The book is grounded in an intersectional feminist framework that examines how gender identity intersects with race, class, embodiment, and capitalism. Reddy‑Best situates contemporary queer and trans fashion within broader historical and political contexts, tracing how dress functions as a mechanism of regulation as well as resistance.
By examining production, distribution, legislation, and consumption, the book demonstrates how these brands navigate and contest the contradictions of operating within capitalist systems while simultaneously resisting assimilation, commodified “pride,” and depoliticized representations of queer identity.

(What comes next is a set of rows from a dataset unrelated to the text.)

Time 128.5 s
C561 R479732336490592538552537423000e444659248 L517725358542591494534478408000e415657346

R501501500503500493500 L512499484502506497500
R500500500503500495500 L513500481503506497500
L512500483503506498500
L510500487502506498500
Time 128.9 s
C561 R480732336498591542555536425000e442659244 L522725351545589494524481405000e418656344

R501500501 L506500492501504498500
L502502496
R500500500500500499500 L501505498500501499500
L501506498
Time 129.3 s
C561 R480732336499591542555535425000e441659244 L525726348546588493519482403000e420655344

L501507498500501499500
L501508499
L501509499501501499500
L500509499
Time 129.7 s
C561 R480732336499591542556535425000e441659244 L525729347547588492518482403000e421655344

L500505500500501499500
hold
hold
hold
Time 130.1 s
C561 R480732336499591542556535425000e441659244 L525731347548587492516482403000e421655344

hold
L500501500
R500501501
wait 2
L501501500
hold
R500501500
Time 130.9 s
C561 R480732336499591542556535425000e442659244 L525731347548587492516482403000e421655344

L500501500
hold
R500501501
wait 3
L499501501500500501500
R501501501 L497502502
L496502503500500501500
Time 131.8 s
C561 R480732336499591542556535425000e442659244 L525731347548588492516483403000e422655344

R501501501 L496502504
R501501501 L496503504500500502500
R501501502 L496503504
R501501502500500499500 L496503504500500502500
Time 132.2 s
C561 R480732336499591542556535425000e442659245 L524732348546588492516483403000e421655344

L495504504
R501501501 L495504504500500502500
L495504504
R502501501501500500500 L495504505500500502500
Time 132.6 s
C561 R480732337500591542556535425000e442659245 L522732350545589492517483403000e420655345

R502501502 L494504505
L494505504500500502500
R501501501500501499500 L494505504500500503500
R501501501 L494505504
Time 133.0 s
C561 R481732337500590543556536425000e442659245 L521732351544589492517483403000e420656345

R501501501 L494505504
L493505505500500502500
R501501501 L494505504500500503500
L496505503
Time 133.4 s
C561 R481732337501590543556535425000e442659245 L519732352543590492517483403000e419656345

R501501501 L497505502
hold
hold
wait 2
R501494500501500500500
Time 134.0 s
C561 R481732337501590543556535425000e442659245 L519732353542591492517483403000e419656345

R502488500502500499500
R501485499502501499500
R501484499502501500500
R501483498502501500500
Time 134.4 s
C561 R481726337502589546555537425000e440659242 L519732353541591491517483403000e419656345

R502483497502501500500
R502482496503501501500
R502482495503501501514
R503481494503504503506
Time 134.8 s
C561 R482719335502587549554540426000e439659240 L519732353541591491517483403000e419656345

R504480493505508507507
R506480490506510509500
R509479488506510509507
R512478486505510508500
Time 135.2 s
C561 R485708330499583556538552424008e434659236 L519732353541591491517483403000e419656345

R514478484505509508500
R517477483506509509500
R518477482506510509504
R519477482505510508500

Ultimately, Queer and Trans Fashion Brands contributes to fashion studies and queer studies by expanding the field’s understanding of value, labor, and innovation beyond profit‑driven models. Reddy‑Best presents queer and trans fashion brands as agents of social change that create community, visibility, and care while preserving marginalized fashion histories often excluded from mainstream archives.
The book argues for recognizing these enterprises as revolutionary cultural forces whose significance lies not only in garments produced, but in the social worlds, networks, and futures they actively imagine and represent.
The 204-page book includes over 40 full color illustrations, a foreword by Sonny Oram, founding editor of Qwear Fashion, & includes quotes from the numerous interviews the author conducted with the brainchilds of these brands. My one quibble is with the blurb on the back cover printed in hot pink text on aqua, which I am unable to read due to a vision disability.